私たちの住む世界はさまざまな生命や自然環境の豊かさにみちあふれ、その恩恵を大いに受けて成り立っています。
 
そして歴史と共に物質的にも精神的にも豊かになり、多くのものを私たちは手に入れてきました。
 

 

一方で、豊かさを手に入れることと引き換えに失ったものも数多くあります。 
とりわけ産業革命以後は、私たちの生活が一気に近代的なものに進歩を遂げ、飛躍的に豊かになった一方で、 
環境問題や都市問題など私たちの生活を脅かす事柄も生まれてきました。

 

生物の多様性もその1つです。 
私たちは驚くほどたくさんの生物に囲まれて生きているように思われますが、実はすでに絶滅してしまったものもあるのです。
 
 

ここでは私たちが豊かさと引き換えに失ってしまったもの、
特に産業革命以後に、人類の発展・進歩が原因で絶滅してしまった動物たちについて見てみたいと思います。
 
産業革命の功罪
  
まずは、多くの点で現代社会の基盤を築いた重要な時代、産業革命が私たちの世界に与えたもの、その功罪を考えてみましょう。
  

産業革命の功績
 
まず第一は、産業革命期に成し遂げられた技術革新です。

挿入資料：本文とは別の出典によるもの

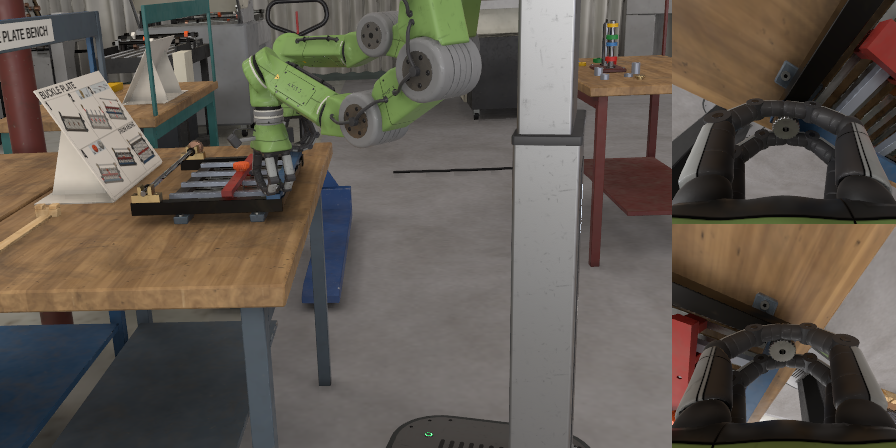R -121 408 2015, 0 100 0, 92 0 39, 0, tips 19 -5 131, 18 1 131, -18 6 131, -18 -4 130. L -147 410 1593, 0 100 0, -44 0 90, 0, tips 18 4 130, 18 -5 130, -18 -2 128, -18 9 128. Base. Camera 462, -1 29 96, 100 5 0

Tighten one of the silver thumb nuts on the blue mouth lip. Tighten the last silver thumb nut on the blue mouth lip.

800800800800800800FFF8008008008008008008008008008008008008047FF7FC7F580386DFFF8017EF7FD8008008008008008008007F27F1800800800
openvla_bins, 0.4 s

蒸気機関や繊維機械、鉄道など、多くの新技術が開発されました。 
これらの技術革新は、産業のみならず、交通や通信などさまざまな分野に大きな影響を与え、私たちの生活を一変させていきました。
 

そしてこのような技術革新によって、生産性が飛躍的に向上し、経済が大きく成長しました。
大量生産が可能となり、商品の価格が下がり、消費者が手頃な価格で多くの商品を手に入れることができるようになったことで、飛躍的に豊かさが増大し生活が豊かになったのです。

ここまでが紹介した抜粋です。